Hope is a Tattered Flag: Voices of Reason and Change for the Post-Bush Era
- Author: Markos Kounalakis and Peter Laufer (foreword by Will Durst)
- Subject: The Post-Bush Era
- Publisher: Polipoint Press
- Publication date: 1 June 2008
- Media type: Print (Hardcover, paperback)
- Pages: 299 pp
- ISBN: 978-0-97948-225-0
- OCLC: 212627092
- Dewey Decimal: 973.93
- LC Class: E902 .K685 2008

= Hope Is a Tattered Flag =

Hope is a Tattered Flag: Voices of Reason and Change for the Post-Bush Era is a 2008 book by Markos Kounalakis and Peter Laufer, with a foreword by Will Durst. The book follows the answers Kounalakis and Laufer get when asking people where they go from here, now that George W. Bush has left office as the President of the United States. The foreword by Will Durst talks about his opinion of the Post-Bush Era.

== Overview ==
In a foreword by Will Durst, Durst discusses his opinion of the situation. Durst says that despite the fact he is glad to see George W. Bush leave office, he will miss the political cartoons and humorous commentary about what he calls "Mr. Bush's Reign of Error".

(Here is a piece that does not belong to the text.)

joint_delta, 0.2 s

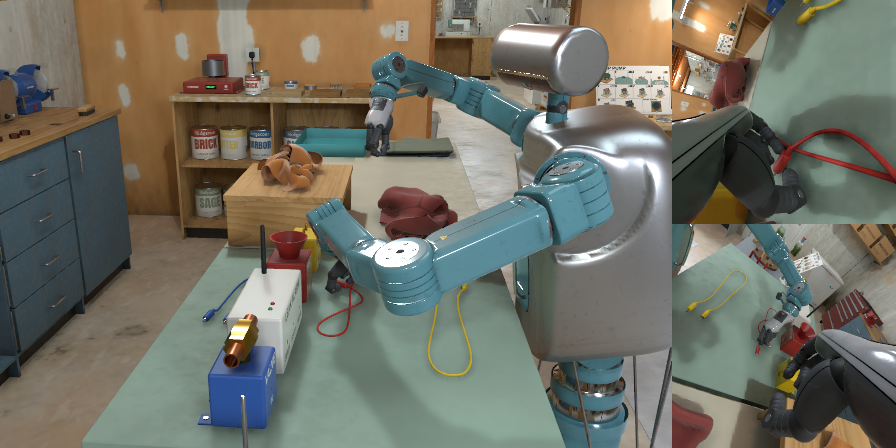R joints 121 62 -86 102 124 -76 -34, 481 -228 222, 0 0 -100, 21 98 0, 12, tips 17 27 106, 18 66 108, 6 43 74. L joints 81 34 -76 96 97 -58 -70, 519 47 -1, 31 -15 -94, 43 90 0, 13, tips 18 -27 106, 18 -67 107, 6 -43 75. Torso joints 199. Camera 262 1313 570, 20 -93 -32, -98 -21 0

The rest of the book is a collection of interviews by Kounalakis and Laufer about what will become of the United States in the fields of changes, war, the military, oil, business, economics, the environment, immigration, ethics, news media, church, state, culture, and men and women after the terms of George W. Bush as President of the United States.

== Critical reception ==
Publishers Weekly said that Hope is a Tattered Flag was "unabashadly liberal", though it achieves its goal, which is "to offer ""satisfying and rich conversation"" that illuminates and unites."